Os efeitos desse convívio podem ser diversos, tendo conseqüências diretas ou indiretas ao homem. No âmbito da saúde humana, além de algumas formigas causarem pequenas alergias nos indivíduos picados, o que poucos sabem é que elas podem portar em seu corpo inúmeras bactérias, fungos, ácaros, vírus entre outros microorganismos nocivos ao homem. Através do transporte de sujeira, as formigas domésticas, que transitam em diferentes ambientes de uma residência, podem depositar nos alimentos, por exemplo, tais microorganismos.

Alguns estudos realizados em São Paulo, estado que centraliza as pesquisas na área, revelam que em hospitais as formigas podem ser as responsáveis pela dispersão mecânica de infecções hospitalares. Como um patógeno, o Staphylococcus aureus é o maior responsável pela mortalidade de pacientes. As infecções que podem ser produzidas por ele incluem bacteremia, pneumonia, osteomielite, endocardite aguda, entre outras.

Porém, estudioso da área, Roberto Eizemberg chama atenção para um fato: “É importante lembrar que muitas formigas produzem em suas glândulas meta-pleurais substâncias antibióticas que servem para manter imunizadas suas colônias, assim como seus corpos, do ataque de agentes patogênicos.” Isso representa para a formiga, além da proteção, seu modo de higienização, o que poderia preveni-las contra os organismos maléficos à saúde.

Outro efeito da presença massiva dessa praga pode ocorrer sobre o meio na qual se instala. Segundo estudos realizados por Roberto Eizemberg, de orientação magnética em insetos sociais, algumas espécies de formigas são atraídas por ondas elétricas ou magnéticas. Nesse caso, torna-se comum a construção de ninhos por esses insetos no interior de aparelhos elétricos domésticos, podendo ocasionar curto-circuito com perda permanente do funcionamento. Outras formas de intervenção nas atividades humanas e até mesmo nas atividades científicas podem ser ameaçadas por esses pequenos insetos.

– Aqui no Laboratório de Bioquímica de Insetos, alguns experimentos acabam contaminados por formigas. No caso da formiga fantasma (Tapinoma melanocephalum) como criamos insetos, elas têm um papel predador, destruindo as colônias que estudamos, pois no meio natural é assim, predando, que elas encontram alimento.
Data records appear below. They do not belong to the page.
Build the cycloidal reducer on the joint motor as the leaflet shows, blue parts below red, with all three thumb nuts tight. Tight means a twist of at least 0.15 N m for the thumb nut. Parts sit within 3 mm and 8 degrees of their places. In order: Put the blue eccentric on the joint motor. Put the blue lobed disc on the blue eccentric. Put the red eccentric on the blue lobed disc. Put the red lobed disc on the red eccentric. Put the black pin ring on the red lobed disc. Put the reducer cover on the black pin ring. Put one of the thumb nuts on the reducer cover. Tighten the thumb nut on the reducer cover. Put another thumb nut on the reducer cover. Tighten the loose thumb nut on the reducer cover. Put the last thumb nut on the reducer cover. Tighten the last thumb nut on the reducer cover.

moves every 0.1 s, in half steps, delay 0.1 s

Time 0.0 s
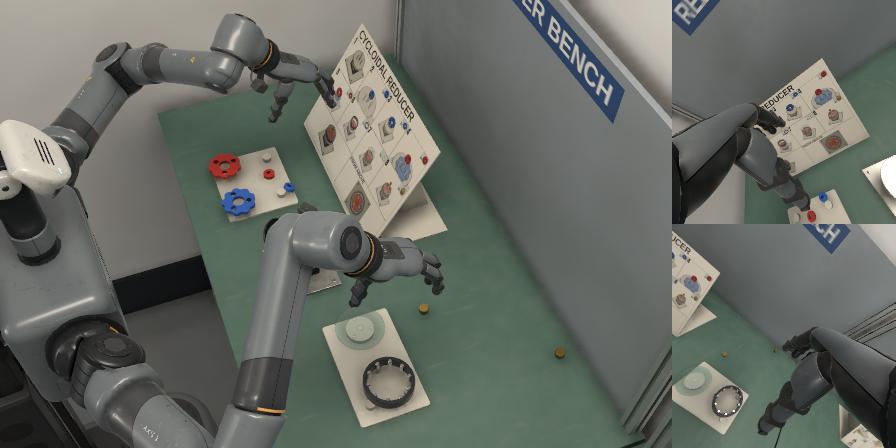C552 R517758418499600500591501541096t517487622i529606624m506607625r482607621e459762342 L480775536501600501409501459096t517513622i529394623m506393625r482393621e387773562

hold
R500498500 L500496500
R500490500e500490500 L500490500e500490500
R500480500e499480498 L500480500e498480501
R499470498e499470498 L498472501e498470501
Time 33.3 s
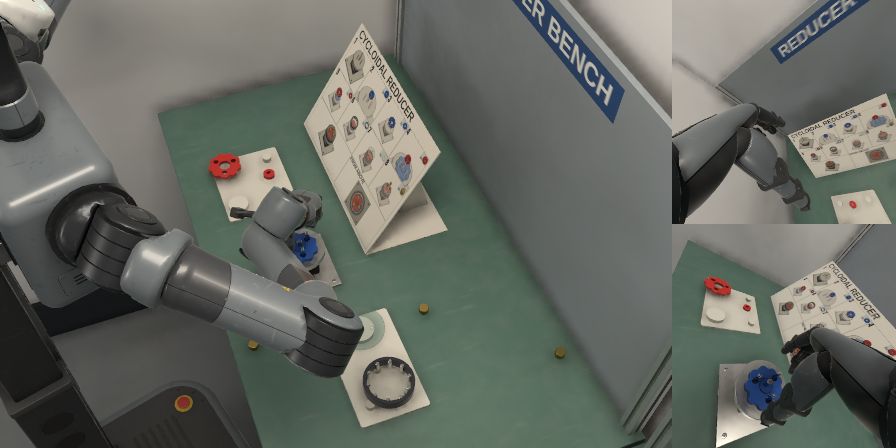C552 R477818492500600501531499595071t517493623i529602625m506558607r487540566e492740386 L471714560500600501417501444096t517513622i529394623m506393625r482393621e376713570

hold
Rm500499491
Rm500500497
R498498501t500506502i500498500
Porém, elas são importantes quando, de certa forma, agem como controladoras biológicas para outras pragas – destaca Eizemberg.
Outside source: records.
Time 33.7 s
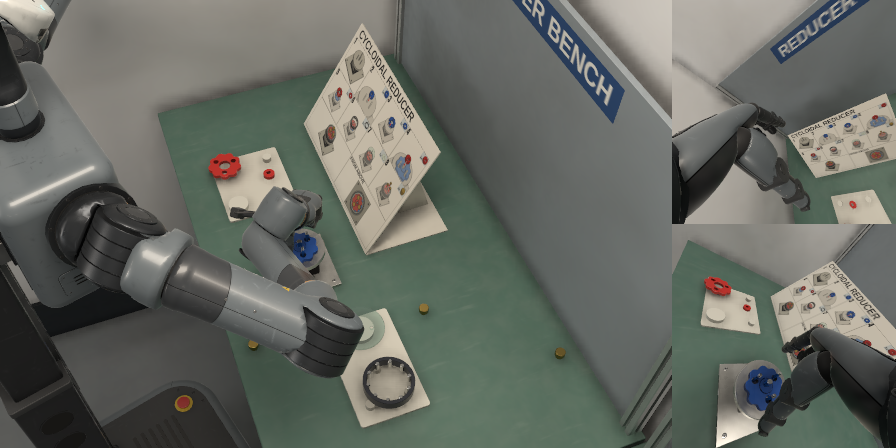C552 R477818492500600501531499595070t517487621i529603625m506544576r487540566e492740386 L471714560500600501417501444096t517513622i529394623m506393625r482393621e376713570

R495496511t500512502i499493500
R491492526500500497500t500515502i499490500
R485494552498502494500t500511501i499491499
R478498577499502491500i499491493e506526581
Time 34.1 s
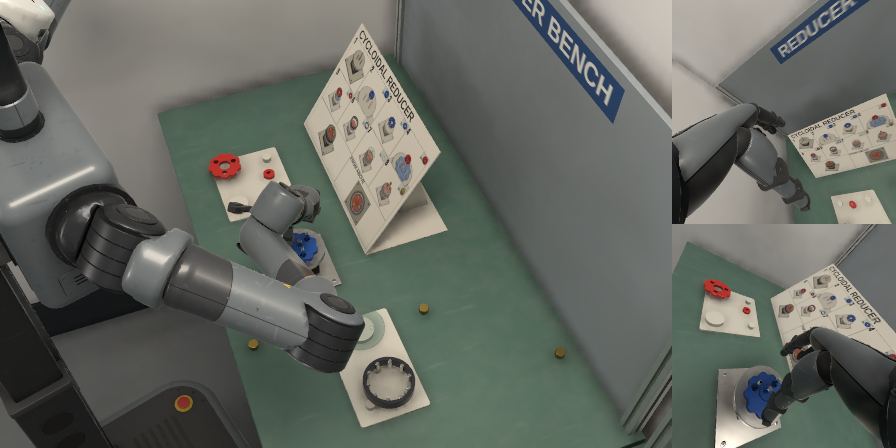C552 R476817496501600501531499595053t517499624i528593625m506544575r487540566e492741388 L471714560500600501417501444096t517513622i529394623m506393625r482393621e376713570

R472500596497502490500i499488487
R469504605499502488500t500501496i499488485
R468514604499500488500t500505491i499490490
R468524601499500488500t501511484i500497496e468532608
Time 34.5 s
No caso do combate à formiga domiciliar, uma questão muito importante a ser observada é a higiene. O melhor jeito de combater a formiga urbana é não a alimentando, não fornecendo recursos que favoreçam sua sobrevivência.

– Deve-se ter cuidado em não deixar restos alimentares na mesa, na cozinha, e também não manter lixeiras nos quartos, para evitar essa convivência. O cuidado deve ser acentuado no controle dos restos alimentares. Porém, reconheço que não é tarefa fácil, já que caspas, restos de pele, entre outras coisas, já servem de comida para as formigas – adverte Roberto Eizemberg.

Controle cauteloso

Com relação ao controle de sua proliferação, existe uma enorme gama de inseticidas e substâncias tóxicas utilizadas no combate às formigas, inclusive algumas não tão agressivas, como produtos caseiros. No entanto, é imprescindível a verificação das substâncias químicas utilizadas junto ao técnico responsável por esse tipo de indicação. “O que se deve saber é que eles são, geralmente, tóxicos, interferindo na saúde humana. Seu uso deve ser com bastante restrição e cautela” – previne o doutorando.
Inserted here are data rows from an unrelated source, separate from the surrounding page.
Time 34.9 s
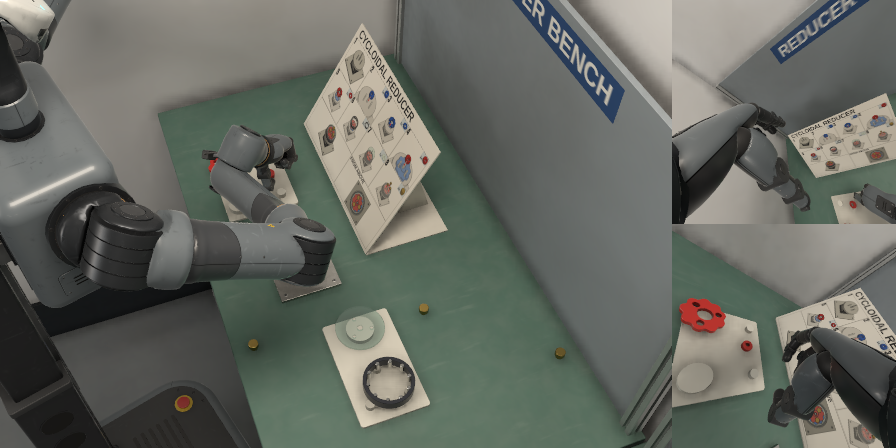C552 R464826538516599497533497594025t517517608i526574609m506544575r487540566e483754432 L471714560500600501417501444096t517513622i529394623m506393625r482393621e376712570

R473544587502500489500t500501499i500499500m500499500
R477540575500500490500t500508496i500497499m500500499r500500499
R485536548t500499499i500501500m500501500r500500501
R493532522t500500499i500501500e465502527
Também é importante ter bom senso nesse combate, já que no campus da UFRJ o pesquisador identificou uma espécie em extinção.

– Aqui na UFRJ nós temos a Atta robusta - saúva preta -, que está sofrendo processo de extinção. Cheguei a intervir num combate a ela porque há riscos dela desaparecer. Ela é uma formiga cortadora de folhas, mas é pouco agressiva. Os locais onde não têm essa A. robusta são ocupados pela Atta sexdens, que é a saúva limão, oferecendo maiores problemas. A saúva preta atua de modo tênue, utilizando somente as folhas caídas ou gramas. Já a saúva vermelha destrói as plantas, e é considerada até mesmo como uma praga agrícola, provocando graves prejuízos – encerra Roberto Eizemberg.